- Born: 1973 (age 52–53)
- Education: Victoria University of Wellington
- Occupations: Entrepreneur former CEO of Sausage Software
- Years active: 1995–present
- Known for: Pioneer / entrepreneur of Sausage software
- Website: www.linkedin.com/in/steveouttrim

= Steve Outtrim =

New Zealand businessman

Steve Outtrim (born 1973) is a technology entrepreneur from New Zealand. He is best known for his success in the early "dot com years" of the Internet, as the creator of Sausage Software and its flagship product, the HotDog Web Editor. He has also founded software company Urbanise and domestic energy conservation company ekoLiving, and is the former owner of nutraceutical company Aussie Bodies. He is the editor and main writer of Burners.me, a website that discusses Burning Man culture.

==Early life and education==
Outtrim was born in Wellington, New Zealand in 1973 and graduated from Wellington College (New Zealand) high school in 1989. By 1992 he had completed a Bachelor of Commerce and Administration (BCA), from Victoria University of Wellington

==First business==
Outtrim founded Sausage Software in 1995. At that stage of the Internet's development, graphics had only just come to the World Wide Web, with Marc Andreessen's breakthrough NCSA Mosaic, which later became Netscape. There were very few pages with images, and not much search capability. Yahoo was just a list of interesting content, before it was a search engine.

Outtrim wanted to make a Web page and put up a picture of himself and information about the music he liked. He tried using HoTMetaL and Web Edit but was frustrated when both programs crashed with the blue screen of death. He decided he could do a better job himself. He built HotDog, an HTML Authoring tool using Visual Basic. It could write Web pages like a word processor, with a WYSIWYG interface, an auto-save feature and other features designed to make it easy to manage sites with many pages. Steve incorporated easy to use, context sensitive help which the competing programs lacked.

He created his own superdistribution system using cryptography and the Windows Registry. This enabled the business model of Sausage Software, which was to give away something of value for free, but time limit its use to 30 days. This "Free/Pro" distribution model was known as Shareware, and was employed by many small software vendors on the Internet and Bulletin Board Systems (BBS). However very few of them used sophisticated techniques to enforce the 30-day time limit, or electronic direct marketing to convert users from the free version to the paid version.
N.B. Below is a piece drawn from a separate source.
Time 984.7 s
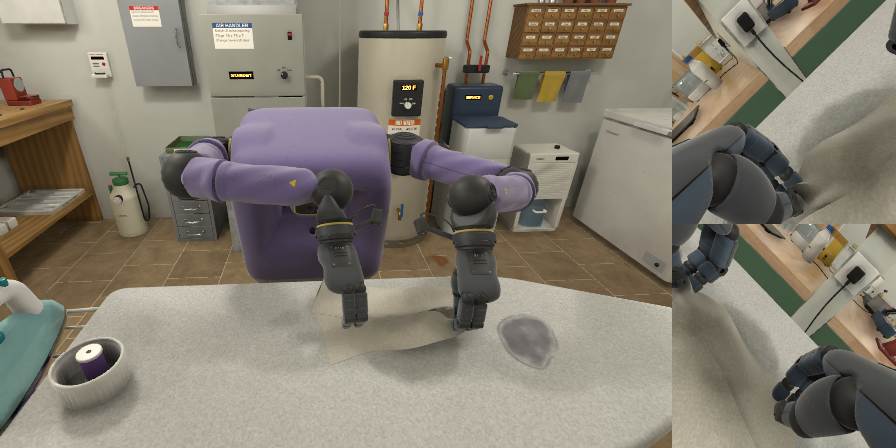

Sausage Software grew rapidly despite competition from major software houses such as Microsoft, Adobe Systems, Symantec and IBM. In 1997 Wired magazine rated HotDog the No. 3 most popular program on the Internet, after Netscape (browser) and Eudora (mail client).

==Dot-com career==
Outtrim was one of the first people to create a successful global e-commerce business on the Internet. Sausage.com was a fully automated business, open 24/7 in every country in the world and with no staff or inventory required to make a sale. Steve employed software developers and customer support staff, who used the internet to rapidly incorporate user suggestions into the product and release them back to the user community. Within a month of launch he had customers in more than 200 different countries. The customers would get the program for free, use it for 30 days, then if they wanted to keep using it, provide their credit card details to a secure web server, and receive an email with a 16-digit licensing code. This code was locked to the user name and email address using a cryptographic hash, to discourage piracy.

Outtrim took Sausage Software public on the Australian Stock Exchange in October 1996. This made him the youngest CEO of a public company in Australia. In 2000 he left the company when it merged with SMS Management and Technology, an IT consulting firm. He reportedly made A$51 million from the company after selling off large parts of his share before the dot com crash.
Outtrim was an early promoter of Java technology from Sun Microsystems, creating the first Java applets to be sold over the Internet and the first Java micropayments system.

==Current activities==
Outtrim left Sausage Software in an executive role in 1999 and departed from the board of directors in 2000.

Since then he has been involved in a number of start-up companies, most notably as:
- Former owner of Aussie Bodies, which was acquired by Healtheries in 2004.
- Founder of software company Majitek, which closed a Series B investment with Cisco Systems in February 2009 and opened an office in Dubai.
- Founder and owner of ekoLiving which specialises in domestic energy conservation using software, hardware, and networks.
- He created an "energy group" (named eKoSchool) at his former school, Wellington College. The aim of this group is to find ways of reducing energy usage.

In 2014, Majitek changed its name to Urbanise.com and listed on the Australian Stock Exchange (ASX code: UBN). Its technology is being used in the world's 4 tallest buildings. Outtrim stepped down from the Board before the IPO.

In 2017, Steve Outtrim founded zMint to help companies get on the blockchain.